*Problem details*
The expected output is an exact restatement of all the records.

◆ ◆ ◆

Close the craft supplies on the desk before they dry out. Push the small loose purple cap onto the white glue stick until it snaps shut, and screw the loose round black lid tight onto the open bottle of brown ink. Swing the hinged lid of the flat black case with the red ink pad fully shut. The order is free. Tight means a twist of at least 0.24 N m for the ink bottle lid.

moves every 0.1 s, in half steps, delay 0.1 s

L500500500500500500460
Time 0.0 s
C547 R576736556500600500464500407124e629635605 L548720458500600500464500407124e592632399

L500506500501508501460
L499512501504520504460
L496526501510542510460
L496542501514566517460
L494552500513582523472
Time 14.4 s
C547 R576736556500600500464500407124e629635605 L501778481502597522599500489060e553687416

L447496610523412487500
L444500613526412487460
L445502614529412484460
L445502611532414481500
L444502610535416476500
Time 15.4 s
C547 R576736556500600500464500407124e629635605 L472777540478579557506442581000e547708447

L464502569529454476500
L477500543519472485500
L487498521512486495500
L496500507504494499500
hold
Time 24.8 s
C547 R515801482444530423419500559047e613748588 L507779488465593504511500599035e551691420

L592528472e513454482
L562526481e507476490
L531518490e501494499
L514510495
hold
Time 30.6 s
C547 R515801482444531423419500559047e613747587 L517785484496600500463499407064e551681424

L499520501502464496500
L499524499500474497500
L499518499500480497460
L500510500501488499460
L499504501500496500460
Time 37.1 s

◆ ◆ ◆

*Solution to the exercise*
Close the craft supplies on the desk before they dry out. Push the small loose purple cap onto the white glue stick until it snaps shut, and screw the loose round black lid tight onto the open bottle of brown ink. Swing the hinged lid of the flat black case with the red ink pad fully shut. The order is free. Tight means a twist of at least 0.24 N m for the ink bottle lid.

moves every 0.1 s, in half steps, delay 0.1 s

L500500500500500500460
Time 0.0 s
C547 R576736556500600500464500407124e629635605 L548720458500600500464500407124e592632399

L500506500501508501460
L499512501504520504460
L496526501510542510460
L496542501514566517460
L494552500513582523472
Time 14.4 s
C547 R576736556500600500464500407124e629635605 L501778481502597522599500489060e553687416

L447496610523412487500
L444500613526412487460
L445502614529412484460
L445502611532414481500
L444502610535416476500
Time 15.4 s
C547 R576736556500600500464500407124e629635605 L472777540478579557506442581000e547708447

L464502569529454476500
L477500543519472485500
L487498521512486495500
L496500507504494499500
hold
Time 24.8 s
C547 R515801482444530423419500559047e613748588 L507779488465593504511500599035e551691420

L592528472e513454482
L562526481e507476490
L531518490e501494499
L514510495
hold
Time 30.6 s
C547 R515801482444531423419500559047e613747587 L517785484496600500463499407064e551681424

L499520501502464496500
L499524499500474497500
L499518499500480497460
L500510500501488499460
L499504501500496500460
Time 37.1 s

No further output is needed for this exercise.